CMFHMDA：基于跨域矩阵因式分解的人类疾病-微生物关联预测框架。

预测微生物与疾病之间的关联为开发诊断、预防和治疗策略开辟了新途径。鉴于验证这些关联的实验室生物测试往往耗时且昂贵，因此亟需创新的计算框架来预测新的微生物与疾病的关联。在这项工作中，我们介绍了一种名为 "利用跨域矩阵因式分解预测人类疾病-微生物关联"（CMFHMDA）的新型预测算法。首先，我们计算疾病的复合相似度和微生物的高斯交互轮廓相似度。然后，我们采用加权 K 最近已知邻居（WKNKN）算法来完善微生物-疾病关联矩阵。随后，通过整合微生物和疾病的网络数据，我们建立了 CMFHMDA 模型，以预测潜在的关联。该方法的主要创新点包括使用 WKNKN 算法预处理关联矩阵中的缺失值，以及将微生物和疾病的跨领域信息纳入 CMFHMDA 模型。为了验证 CMFHMDA，我们采用了三种不同的交叉验证技术来评估模型的准确性。结果表明，CMFHMDA模型在全局留空交叉验证（LOOCV）、局部留空交叉验证（LOOCV）和五倍交叉验证（5-fold CV）中的接收者工作特征曲线下面积（Area Under the Receiver Operating Characteristic Curve）得分分别为0.9172、0.8551和0.9351/pm $0.0052。此外，许多预测的关联已被已发表的实验研究证实，从而使 CMFHMDA 成为预测潜在疾病相关微生物的有效工具。

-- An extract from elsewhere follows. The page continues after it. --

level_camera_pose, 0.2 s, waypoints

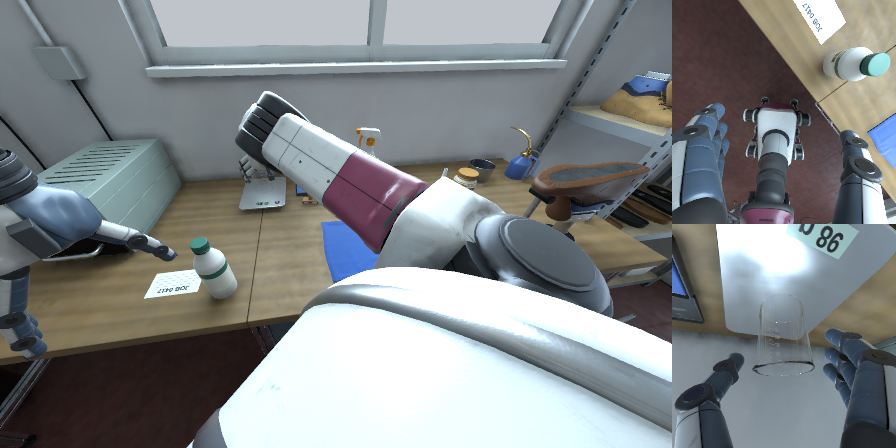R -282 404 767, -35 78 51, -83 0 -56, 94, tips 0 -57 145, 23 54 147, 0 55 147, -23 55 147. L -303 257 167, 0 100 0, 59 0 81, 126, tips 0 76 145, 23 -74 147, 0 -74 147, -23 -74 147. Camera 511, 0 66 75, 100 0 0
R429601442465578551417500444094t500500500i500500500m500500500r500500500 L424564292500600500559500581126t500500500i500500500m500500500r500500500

本文章由计算机程序翻译，如有差异，请以英文原文为准。

求助全文

约1分钟内获得全文去求助

来源期刊

Briefings in bioinformatics 生物-生化研究方法

CiteScore

13.20

自引率

13.70%

发文量

549

审稿时长

6 months

期刊介绍： Briefings in Bioinformatics is an international journal serving as a platform for researchers and educators in the life sciences. It also appeals to mathematicians, statisticians, and computer scientists applying their expertise to biological challenges. The journal focuses on reviews tailored for users of databases and analytical tools in contemporary genetics, molecular and systems biology. It stands out by offering practical assistance and guidance to non-specialists in computerized methodologies. Covering a wide range from introductory concepts to specific protocols and analyses, the papers address bacterial, plant, fungal, animal, and human data. The journal's detailed subject areas include genetic studies of phenotypes and genotypes, mapping, DNA sequencing, expression profiling, gene expression studies, microarrays, alignment methods, protein profiles and HMMs, lipids, metabolic and signaling pathways, structure determination and function prediction, phylogenetic studies, and education and training.